US forces have struck more than 1,000 targets across Iran in 72 hours — naval vessels, submarine pens, missile batteries, communications infrastructure, and IRGC command centres. President Trump claimed nine Iranian warships have been sunk. Combined with Israel's 2,000-plus munitions dropped across 24 of 31 provinces (ID:88), the joint campaign is the most intensive aerial bombardment of a single country since the opening of Operation Iraqi Freedom in March 2003.
The target categories reveal intent. Submarine pens and warships aim to eliminate Iran's ability to threaten Gulf shipping — the IRGC had broadcast a closure of the Strait of Hormuz on VHF Channel 16 . Missile batteries and communications nodes degrade the capacity for further retaliation after Iran fired at 27 US military installations across seven countries (ID:472). IRGC command centres sever the organisational link between Tehran and its network of regional proxies. This is a campaign to dismantle Iran's conventional force projection, not a punitive raid.
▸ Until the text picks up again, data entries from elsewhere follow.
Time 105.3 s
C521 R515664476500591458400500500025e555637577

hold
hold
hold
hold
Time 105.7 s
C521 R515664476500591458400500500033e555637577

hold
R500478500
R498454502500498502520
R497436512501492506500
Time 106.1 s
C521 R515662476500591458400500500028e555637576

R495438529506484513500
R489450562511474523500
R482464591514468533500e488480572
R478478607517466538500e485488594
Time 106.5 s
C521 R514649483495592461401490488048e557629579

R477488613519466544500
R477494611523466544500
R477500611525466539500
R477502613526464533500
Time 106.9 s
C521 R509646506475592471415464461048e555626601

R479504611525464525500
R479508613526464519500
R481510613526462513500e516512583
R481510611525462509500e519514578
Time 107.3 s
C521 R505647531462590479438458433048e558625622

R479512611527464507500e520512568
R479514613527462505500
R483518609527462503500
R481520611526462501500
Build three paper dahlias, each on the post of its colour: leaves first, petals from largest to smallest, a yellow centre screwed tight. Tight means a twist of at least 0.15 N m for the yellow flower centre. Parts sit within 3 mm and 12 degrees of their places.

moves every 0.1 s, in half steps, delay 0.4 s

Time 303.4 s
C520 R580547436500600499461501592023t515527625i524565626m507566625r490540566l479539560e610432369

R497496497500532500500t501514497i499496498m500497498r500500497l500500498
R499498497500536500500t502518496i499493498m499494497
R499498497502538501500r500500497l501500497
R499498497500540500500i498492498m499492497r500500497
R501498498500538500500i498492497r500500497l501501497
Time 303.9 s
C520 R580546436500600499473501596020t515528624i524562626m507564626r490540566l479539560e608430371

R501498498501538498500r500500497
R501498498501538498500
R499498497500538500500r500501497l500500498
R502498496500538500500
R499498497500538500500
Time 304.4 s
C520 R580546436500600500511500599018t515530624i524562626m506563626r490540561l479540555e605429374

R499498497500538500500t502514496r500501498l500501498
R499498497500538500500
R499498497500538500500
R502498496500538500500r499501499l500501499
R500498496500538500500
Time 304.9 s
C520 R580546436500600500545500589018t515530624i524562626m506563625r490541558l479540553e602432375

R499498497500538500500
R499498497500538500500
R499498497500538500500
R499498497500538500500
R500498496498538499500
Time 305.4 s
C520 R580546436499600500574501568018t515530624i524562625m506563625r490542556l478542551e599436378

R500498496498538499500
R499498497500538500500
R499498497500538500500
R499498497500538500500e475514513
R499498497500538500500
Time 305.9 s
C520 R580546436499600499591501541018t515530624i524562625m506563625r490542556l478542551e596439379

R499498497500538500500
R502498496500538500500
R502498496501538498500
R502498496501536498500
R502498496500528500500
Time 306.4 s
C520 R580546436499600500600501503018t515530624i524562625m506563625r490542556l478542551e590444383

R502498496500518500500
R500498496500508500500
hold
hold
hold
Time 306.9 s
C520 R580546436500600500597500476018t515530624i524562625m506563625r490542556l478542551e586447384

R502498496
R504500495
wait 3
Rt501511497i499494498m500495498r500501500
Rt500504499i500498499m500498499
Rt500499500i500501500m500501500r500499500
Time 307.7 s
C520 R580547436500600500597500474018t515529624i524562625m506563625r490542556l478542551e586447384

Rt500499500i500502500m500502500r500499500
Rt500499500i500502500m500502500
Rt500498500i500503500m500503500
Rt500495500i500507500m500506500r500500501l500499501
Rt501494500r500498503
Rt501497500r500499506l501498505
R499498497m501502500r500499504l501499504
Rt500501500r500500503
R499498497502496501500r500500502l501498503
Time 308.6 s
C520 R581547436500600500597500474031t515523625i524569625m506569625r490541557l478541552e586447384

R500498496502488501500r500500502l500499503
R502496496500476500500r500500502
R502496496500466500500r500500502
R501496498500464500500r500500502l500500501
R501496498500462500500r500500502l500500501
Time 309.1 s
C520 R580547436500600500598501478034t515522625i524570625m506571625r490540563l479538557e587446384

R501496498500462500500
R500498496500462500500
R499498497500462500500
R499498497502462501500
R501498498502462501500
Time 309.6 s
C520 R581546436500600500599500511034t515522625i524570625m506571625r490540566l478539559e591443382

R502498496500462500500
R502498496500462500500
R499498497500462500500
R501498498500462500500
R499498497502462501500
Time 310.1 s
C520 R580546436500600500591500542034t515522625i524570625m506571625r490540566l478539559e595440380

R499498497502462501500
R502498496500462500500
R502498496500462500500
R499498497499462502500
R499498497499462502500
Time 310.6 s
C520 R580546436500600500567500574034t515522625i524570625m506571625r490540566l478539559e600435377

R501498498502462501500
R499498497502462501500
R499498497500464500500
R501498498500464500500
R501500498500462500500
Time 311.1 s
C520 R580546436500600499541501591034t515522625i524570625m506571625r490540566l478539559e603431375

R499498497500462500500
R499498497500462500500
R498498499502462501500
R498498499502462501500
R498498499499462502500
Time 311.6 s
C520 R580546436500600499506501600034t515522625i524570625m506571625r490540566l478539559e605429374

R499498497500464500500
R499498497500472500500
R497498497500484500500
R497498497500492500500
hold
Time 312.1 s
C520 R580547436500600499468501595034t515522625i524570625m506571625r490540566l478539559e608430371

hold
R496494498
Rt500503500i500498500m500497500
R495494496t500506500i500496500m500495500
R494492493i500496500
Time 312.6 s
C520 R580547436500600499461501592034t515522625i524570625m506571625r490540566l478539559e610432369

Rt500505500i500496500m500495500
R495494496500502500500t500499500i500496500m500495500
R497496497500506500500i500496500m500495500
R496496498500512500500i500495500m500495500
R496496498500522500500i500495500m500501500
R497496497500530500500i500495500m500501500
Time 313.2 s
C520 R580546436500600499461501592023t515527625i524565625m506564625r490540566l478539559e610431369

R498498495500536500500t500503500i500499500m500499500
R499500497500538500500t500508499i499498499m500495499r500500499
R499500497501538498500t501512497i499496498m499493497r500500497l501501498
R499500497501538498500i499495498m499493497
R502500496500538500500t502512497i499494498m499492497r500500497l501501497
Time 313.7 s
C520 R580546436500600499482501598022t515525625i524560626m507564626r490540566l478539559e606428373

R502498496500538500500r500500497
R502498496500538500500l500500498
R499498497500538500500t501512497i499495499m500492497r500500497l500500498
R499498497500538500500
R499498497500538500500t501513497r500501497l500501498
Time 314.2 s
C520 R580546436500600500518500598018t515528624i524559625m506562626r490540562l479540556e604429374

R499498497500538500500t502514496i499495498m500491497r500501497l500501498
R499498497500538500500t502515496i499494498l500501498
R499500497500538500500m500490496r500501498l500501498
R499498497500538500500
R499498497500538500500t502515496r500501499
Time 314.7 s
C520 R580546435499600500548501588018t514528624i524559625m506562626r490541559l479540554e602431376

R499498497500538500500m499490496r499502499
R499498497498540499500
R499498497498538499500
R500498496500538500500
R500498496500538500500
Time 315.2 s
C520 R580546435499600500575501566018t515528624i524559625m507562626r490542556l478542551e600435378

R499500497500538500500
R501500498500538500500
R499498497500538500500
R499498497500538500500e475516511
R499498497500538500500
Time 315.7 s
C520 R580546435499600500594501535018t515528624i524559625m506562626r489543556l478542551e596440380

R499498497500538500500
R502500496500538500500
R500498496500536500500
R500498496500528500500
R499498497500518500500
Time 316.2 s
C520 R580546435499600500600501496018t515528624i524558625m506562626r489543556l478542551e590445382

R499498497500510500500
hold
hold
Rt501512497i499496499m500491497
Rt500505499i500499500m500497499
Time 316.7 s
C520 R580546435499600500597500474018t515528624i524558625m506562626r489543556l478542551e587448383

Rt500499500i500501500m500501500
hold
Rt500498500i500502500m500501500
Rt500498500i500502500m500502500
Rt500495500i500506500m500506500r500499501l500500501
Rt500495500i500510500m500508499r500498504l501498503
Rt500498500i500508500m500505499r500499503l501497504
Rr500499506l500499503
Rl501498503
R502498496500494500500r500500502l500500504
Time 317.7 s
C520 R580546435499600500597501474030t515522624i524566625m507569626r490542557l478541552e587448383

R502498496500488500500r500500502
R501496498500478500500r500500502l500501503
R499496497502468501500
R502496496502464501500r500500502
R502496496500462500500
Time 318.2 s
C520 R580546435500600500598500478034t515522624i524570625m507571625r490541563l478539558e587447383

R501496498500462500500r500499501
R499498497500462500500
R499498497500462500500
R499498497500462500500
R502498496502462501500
Trump stated the campaign would last "four weeks or less" and told CNBC it was "ahead of schedule" . For destroying fixed infrastructure, the timeline is plausible — the US achieved comparable destruction against Iraq in 2003, Serbia in 1999, and Libya in 2011. Each of those campaigns succeeded in eliminating its target's conventional military hardware.
But each also failed to produce a stable political outcome through air power alone. NATO's 78-day bombing of Serbia required negotiation with Slobodan Milošević to end the war. Iraq's military collapse was followed by a decade-long insurgency. Iran, with its senior leadership largely dead , ID:470), presents the same structural problem: the United States can clearly destroy 1,000 targets. What it cannot manufacture from the air is a political authority on the Iranian side capable of agreeing to stop.